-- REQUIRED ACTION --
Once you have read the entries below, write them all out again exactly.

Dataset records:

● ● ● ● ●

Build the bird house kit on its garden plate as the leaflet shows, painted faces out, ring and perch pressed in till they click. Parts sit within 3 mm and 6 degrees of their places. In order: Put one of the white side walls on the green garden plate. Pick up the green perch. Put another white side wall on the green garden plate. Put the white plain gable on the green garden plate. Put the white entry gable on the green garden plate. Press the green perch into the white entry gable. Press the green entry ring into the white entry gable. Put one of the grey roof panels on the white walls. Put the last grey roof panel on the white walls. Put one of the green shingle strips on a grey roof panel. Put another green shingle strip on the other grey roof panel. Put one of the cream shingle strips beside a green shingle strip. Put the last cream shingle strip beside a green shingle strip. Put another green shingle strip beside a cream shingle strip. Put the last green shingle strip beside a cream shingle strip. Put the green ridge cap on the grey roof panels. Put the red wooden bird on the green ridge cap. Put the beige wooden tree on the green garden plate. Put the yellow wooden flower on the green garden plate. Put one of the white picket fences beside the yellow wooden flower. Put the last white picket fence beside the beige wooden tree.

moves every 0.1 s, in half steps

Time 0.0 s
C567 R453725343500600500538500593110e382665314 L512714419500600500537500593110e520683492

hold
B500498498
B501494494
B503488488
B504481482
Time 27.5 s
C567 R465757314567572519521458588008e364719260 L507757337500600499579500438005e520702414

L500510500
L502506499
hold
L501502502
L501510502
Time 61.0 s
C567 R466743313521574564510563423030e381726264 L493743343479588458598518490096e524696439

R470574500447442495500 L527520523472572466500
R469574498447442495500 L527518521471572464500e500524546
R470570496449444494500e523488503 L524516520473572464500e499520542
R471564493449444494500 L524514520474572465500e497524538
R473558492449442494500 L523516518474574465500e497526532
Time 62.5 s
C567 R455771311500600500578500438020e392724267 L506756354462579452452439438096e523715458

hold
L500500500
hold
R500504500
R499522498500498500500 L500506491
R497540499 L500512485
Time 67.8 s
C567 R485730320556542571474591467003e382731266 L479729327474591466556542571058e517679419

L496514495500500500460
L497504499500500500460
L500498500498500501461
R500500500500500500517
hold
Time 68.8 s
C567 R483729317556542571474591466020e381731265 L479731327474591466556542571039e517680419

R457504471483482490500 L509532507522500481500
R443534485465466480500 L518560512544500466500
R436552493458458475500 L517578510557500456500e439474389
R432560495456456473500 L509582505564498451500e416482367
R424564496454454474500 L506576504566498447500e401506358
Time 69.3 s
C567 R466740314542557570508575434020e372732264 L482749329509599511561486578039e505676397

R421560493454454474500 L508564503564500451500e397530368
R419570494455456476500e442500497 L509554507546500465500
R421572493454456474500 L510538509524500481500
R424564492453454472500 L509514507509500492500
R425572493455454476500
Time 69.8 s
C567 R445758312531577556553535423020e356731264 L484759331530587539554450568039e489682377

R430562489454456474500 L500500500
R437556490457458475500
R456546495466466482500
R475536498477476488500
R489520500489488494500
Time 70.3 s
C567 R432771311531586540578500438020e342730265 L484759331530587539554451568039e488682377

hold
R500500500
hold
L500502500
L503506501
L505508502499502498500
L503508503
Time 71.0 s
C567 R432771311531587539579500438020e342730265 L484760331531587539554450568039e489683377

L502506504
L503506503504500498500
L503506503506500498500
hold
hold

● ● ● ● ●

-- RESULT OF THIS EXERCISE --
Build the bird house kit on its garden plate as the leaflet shows, painted faces out, ring and perch pressed in till they click. Parts sit within 3 mm and 6 degrees of their places. In order: Put one of the white side walls on the green garden plate. Pick up the green perch. Put another white side wall on the green garden plate. Put the white plain gable on the green garden plate. Put the white entry gable on the green garden plate. Press the green perch into the white entry gable. Press the green entry ring into the white entry gable. Put one of the grey roof panels on the white walls. Put the last grey roof panel on the white walls. Put one of the green shingle strips on a grey roof panel. Put another green shingle strip on the other grey roof panel. Put one of the cream shingle strips beside a green shingle strip. Put the last cream shingle strip beside a green shingle strip. Put another green shingle strip beside a cream shingle strip. Put the last green shingle strip beside a cream shingle strip. Put the green ridge cap on the grey roof panels. Put the red wooden bird on the green ridge cap. Put the beige wooden tree on the green garden plate. Put the yellow wooden flower on the green garden plate. Put one of the white picket fences beside the yellow wooden flower. Put the last white picket fence beside the beige wooden tree.

moves every 0.1 s, in half steps

Time 0.0 s
C567 R453725343500600500538500593110e382665314 L512714419500600500537500593110e520683492

hold
B500498498
B501494494
B503488488
B504481482
Time 27.5 s
C567 R465757314567572519521458588008e364719260 L507757337500600499579500438005e520702414

L500510500
L502506499
hold
L501502502
L501510502
Time 61.0 s
C567 R466743313521574564510563423030e381726264 L493743343479588458598518490096e524696439

R470574500447442495500 L527520523472572466500
R469574498447442495500 L527518521471572464500e500524546
R470570496449444494500e523488503 L524516520473572464500e499520542
R471564493449444494500 L524514520474572465500e497524538
R473558492449442494500 L523516518474574465500e497526532
Time 62.5 s
C567 R455771311500600500578500438020e392724267 L506756354462579452452439438096e523715458

hold
L500500500
hold
R500504500
R499522498500498500500 L500506491
R497540499 L500512485
Time 67.8 s
C567 R485730320556542571474591467003e382731266 L479729327474591466556542571058e517679419

L496514495500500500460
L497504499500500500460
L500498500498500501461
R500500500500500500517
hold
Time 68.8 s
C567 R483729317556542571474591466020e381731265 L479731327474591466556542571039e517680419

R457504471483482490500 L509532507522500481500
R443534485465466480500 L518560512544500466500
R436552493458458475500 L517578510557500456500e439474389
R432560495456456473500 L509582505564498451500e416482367
R424564496454454474500 L506576504566498447500e401506358
Time 69.3 s
C567 R466740314542557570508575434020e372732264 L482749329509599511561486578039e505676397

R421560493454454474500 L508564503564500451500e397530368
R419570494455456476500e442500497 L509554507546500465500
R421572493454456474500 L510538509524500481500
R424564492453454472500 L509514507509500492500
R425572493455454476500
Time 69.8 s
C567 R445758312531577556553535423020e356731264 L484759331530587539554450568039e489682377

R430562489454456474500 L500500500
R437556490457458475500
R456546495466466482500
R475536498477476488500
R489520500489488494500
Time 70.3 s
C567 R432771311531586540578500438020e342730265 L484759331530587539554451568039e488682377

hold
R500500500
hold
L500502500
L503506501
L505508502499502498500
L503508503
Time 71.0 s
C567 R432771311531587539579500438020e342730265 L484760331531587539554450568039e489683377

L502506504
L503506503504500498500
L503506503506500498500
hold
hold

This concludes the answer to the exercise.